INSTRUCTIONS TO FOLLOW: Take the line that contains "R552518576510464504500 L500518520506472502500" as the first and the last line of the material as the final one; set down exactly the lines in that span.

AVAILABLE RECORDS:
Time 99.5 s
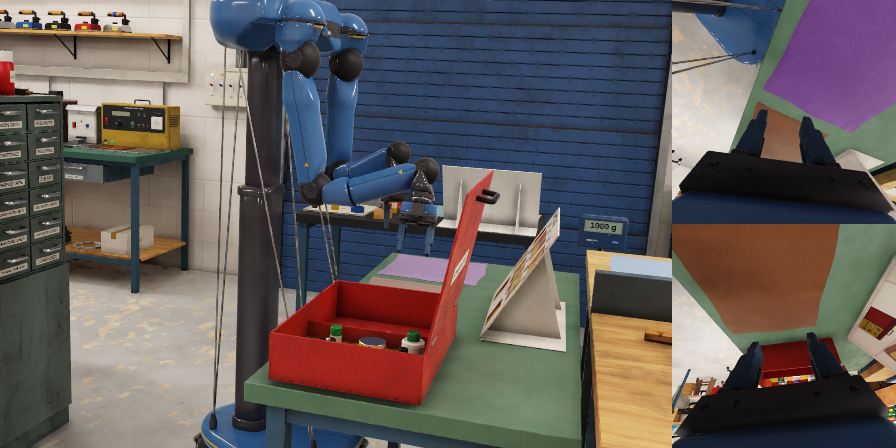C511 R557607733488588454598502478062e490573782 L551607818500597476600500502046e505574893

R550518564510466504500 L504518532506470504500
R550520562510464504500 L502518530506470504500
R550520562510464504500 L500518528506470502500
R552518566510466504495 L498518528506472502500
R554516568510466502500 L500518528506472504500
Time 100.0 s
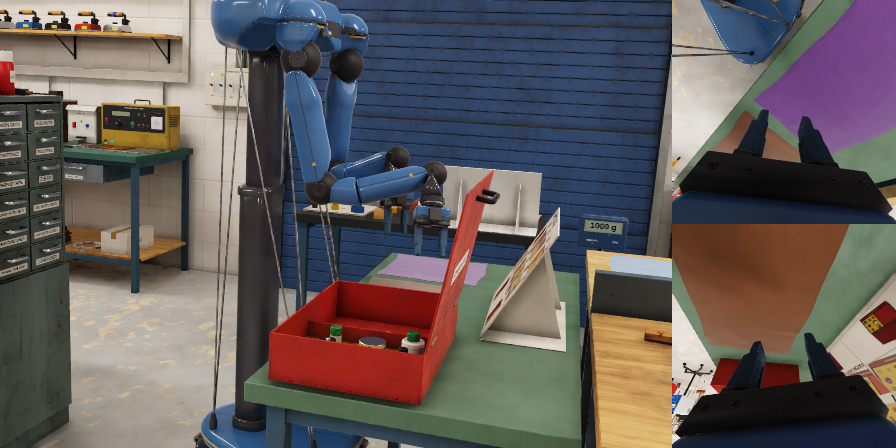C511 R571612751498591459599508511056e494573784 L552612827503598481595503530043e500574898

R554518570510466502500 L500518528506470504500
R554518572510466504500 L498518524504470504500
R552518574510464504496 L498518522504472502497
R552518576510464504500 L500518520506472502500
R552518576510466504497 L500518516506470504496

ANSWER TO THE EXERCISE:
R552518576510464504500 L500518520506472502500
R552518576510466504497 L500518516506470504496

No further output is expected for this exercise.